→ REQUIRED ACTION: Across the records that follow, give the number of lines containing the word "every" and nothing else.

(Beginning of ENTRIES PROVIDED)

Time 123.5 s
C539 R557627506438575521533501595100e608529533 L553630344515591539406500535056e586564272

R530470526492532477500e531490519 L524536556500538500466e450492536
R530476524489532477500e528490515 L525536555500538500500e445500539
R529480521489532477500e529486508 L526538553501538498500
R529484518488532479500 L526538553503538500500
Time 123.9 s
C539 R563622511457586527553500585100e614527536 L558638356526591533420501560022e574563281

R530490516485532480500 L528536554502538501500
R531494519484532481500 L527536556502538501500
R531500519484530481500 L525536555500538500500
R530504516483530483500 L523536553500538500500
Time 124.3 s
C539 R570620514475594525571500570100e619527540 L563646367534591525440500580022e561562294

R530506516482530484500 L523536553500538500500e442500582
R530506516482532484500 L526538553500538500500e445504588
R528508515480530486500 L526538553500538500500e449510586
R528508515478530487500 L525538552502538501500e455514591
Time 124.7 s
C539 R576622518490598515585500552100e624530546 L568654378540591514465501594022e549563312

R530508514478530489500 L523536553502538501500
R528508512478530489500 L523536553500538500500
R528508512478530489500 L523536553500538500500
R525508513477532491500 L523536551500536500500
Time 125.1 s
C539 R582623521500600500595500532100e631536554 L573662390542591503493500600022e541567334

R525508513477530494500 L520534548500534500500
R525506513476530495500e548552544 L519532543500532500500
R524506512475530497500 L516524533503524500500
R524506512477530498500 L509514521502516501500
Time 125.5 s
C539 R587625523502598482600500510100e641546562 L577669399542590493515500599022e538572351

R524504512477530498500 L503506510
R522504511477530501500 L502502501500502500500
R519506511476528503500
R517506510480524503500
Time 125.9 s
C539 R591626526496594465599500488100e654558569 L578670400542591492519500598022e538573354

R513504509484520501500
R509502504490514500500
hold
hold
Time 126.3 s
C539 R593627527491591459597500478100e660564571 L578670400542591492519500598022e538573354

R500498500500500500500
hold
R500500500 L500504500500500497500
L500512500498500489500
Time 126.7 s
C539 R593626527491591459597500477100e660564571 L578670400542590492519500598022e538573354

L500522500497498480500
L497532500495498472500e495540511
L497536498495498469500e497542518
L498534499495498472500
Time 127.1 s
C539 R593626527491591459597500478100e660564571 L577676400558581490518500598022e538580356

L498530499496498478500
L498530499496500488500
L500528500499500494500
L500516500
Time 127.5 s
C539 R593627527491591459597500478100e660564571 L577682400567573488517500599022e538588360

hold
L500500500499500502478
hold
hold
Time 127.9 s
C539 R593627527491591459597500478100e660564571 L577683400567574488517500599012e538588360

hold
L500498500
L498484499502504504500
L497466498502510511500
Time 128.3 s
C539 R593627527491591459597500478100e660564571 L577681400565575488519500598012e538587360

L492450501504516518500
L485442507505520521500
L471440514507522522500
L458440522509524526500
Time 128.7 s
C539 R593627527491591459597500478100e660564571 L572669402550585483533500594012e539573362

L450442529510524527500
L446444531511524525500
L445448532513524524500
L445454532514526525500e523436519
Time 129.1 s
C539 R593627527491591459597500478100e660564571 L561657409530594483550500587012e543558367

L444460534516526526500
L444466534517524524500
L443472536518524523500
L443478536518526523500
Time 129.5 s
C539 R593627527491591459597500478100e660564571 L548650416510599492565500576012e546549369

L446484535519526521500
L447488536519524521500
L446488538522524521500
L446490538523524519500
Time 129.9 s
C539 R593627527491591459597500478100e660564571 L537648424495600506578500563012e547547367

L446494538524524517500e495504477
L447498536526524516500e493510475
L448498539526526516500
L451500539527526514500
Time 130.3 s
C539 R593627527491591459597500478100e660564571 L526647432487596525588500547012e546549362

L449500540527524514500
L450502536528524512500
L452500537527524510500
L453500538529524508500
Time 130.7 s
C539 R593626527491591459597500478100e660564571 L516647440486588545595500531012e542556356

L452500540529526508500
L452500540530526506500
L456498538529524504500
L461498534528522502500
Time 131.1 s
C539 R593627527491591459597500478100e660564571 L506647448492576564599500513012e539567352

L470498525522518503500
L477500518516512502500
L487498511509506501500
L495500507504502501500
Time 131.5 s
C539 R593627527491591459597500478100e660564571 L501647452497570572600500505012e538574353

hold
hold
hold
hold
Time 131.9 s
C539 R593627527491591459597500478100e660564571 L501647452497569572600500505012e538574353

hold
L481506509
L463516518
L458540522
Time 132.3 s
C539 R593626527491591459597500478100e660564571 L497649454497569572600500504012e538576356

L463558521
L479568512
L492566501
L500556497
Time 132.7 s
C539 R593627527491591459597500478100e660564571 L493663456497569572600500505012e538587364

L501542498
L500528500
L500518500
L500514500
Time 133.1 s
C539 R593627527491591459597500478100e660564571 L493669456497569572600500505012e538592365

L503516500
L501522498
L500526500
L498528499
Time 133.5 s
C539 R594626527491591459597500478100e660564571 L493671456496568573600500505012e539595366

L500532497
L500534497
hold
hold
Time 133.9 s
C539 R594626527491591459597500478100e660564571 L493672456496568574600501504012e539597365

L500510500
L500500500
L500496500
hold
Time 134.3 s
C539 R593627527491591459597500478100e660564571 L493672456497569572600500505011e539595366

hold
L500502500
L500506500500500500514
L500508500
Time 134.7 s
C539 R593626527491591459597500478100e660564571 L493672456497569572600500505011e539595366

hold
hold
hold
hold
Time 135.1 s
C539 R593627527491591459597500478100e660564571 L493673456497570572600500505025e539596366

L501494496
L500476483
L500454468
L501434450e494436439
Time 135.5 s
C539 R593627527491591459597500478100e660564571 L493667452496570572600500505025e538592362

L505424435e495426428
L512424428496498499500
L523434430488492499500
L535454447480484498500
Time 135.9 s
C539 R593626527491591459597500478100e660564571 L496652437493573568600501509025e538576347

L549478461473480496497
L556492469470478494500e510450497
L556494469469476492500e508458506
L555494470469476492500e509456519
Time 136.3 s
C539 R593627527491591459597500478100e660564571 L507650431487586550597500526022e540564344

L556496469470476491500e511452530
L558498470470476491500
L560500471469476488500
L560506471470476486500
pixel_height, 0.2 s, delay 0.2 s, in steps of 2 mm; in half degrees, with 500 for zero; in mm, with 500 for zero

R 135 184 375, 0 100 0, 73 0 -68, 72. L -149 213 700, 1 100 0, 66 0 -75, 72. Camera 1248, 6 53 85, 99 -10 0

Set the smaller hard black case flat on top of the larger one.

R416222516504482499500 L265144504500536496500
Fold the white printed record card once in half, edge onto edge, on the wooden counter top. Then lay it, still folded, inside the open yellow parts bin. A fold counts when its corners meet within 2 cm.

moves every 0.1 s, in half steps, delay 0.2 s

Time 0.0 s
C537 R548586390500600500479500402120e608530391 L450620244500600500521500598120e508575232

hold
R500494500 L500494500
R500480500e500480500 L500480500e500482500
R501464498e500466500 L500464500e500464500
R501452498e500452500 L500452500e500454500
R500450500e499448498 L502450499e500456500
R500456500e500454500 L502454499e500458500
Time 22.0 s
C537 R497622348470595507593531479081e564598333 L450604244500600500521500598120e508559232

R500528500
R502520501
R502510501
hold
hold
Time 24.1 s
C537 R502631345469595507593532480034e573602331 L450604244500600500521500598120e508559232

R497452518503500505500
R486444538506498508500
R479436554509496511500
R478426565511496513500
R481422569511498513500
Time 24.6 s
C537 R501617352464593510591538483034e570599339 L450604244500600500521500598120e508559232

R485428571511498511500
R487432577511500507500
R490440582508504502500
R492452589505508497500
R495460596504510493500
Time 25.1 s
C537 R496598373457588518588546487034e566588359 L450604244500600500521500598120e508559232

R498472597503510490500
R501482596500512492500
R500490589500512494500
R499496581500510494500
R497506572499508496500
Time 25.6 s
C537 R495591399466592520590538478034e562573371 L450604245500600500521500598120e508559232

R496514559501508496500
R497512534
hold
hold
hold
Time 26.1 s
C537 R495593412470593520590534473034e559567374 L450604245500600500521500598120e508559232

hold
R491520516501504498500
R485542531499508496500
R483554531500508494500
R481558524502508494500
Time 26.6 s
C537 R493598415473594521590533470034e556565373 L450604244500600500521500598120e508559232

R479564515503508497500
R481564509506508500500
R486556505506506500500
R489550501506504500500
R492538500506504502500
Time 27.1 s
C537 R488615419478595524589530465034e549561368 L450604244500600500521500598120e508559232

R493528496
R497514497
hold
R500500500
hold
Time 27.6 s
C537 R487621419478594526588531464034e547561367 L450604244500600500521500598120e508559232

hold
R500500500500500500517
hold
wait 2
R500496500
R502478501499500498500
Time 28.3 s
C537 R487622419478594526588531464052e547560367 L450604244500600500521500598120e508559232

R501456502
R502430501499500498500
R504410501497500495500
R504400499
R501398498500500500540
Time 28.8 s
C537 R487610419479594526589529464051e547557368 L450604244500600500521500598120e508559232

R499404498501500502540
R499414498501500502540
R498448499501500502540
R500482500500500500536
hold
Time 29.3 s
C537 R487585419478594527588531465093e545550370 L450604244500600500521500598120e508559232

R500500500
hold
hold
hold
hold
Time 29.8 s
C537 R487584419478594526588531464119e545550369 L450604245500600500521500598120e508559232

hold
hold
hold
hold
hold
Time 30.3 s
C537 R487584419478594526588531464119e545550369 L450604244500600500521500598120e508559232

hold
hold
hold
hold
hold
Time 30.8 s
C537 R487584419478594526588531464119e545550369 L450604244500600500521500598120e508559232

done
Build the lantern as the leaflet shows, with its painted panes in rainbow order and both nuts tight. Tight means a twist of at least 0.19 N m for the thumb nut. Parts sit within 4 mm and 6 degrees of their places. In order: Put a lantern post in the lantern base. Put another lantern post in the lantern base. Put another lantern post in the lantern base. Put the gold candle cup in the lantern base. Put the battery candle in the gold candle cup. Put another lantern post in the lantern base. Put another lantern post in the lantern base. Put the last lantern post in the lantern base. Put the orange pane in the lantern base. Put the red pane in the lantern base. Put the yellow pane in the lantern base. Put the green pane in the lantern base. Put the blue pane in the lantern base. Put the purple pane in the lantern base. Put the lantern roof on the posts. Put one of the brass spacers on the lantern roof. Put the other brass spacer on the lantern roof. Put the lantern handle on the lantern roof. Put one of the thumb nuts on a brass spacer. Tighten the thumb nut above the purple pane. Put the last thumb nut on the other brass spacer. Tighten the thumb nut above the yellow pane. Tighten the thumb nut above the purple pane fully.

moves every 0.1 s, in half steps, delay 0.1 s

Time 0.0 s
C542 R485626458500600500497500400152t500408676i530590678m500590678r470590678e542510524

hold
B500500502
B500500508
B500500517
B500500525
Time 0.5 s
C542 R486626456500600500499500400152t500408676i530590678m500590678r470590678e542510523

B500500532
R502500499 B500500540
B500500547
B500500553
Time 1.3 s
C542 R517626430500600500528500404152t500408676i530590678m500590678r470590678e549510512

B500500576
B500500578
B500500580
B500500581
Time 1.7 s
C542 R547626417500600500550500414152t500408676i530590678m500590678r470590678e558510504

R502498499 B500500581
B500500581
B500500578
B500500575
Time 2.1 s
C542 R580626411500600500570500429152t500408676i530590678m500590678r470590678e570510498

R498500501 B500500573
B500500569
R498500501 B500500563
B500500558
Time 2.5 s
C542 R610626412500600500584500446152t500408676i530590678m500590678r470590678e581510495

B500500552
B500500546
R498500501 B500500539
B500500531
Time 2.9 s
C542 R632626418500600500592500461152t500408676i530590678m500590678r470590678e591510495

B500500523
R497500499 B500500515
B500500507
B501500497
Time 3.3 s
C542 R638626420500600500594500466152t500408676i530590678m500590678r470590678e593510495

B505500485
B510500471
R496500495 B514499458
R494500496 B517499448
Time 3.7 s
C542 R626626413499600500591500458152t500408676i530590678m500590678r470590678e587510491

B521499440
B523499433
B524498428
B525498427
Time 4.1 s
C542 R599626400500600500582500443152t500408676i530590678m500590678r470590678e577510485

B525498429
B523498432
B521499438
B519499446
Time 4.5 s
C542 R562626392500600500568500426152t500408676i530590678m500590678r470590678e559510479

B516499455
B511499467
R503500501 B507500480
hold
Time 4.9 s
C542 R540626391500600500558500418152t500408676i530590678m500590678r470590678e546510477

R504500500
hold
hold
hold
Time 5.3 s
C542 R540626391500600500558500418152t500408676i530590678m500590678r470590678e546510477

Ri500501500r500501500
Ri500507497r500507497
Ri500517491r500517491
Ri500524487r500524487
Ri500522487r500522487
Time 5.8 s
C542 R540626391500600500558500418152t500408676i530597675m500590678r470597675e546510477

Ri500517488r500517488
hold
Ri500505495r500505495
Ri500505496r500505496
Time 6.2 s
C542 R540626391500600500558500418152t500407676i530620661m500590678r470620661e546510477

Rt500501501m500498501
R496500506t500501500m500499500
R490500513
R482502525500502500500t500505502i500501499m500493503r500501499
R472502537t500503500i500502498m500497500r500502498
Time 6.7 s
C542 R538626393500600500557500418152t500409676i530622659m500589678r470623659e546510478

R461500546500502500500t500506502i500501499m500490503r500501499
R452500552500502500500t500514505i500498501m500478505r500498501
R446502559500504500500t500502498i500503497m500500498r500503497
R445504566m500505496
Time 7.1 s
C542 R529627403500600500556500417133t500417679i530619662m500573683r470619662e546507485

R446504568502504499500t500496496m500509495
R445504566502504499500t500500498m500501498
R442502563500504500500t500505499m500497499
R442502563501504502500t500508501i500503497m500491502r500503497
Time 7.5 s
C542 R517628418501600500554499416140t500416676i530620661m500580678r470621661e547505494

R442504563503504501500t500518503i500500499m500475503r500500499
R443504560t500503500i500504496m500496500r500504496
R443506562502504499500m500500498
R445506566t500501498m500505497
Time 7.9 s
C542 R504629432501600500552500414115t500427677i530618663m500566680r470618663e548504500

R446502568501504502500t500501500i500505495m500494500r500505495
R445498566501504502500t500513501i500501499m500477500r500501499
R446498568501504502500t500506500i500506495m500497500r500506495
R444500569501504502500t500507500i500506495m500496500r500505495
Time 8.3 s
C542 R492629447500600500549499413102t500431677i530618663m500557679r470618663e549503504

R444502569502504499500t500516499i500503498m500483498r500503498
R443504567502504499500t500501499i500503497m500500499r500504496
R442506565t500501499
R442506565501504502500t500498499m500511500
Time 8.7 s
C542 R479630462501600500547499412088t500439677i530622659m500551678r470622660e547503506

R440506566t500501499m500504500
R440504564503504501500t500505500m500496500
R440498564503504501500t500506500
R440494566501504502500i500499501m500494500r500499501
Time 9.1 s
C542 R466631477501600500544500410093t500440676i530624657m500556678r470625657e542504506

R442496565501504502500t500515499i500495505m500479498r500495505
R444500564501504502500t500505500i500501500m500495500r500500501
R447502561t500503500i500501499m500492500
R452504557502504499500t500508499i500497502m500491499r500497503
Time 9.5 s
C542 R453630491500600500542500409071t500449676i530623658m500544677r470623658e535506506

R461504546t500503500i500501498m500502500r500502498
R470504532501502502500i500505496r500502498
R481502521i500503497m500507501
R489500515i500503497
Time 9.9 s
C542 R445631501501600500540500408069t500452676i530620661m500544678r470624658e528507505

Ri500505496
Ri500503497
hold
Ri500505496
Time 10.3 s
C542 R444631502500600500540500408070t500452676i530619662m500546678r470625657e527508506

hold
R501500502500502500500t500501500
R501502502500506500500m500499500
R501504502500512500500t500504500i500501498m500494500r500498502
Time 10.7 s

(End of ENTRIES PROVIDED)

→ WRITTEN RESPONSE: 2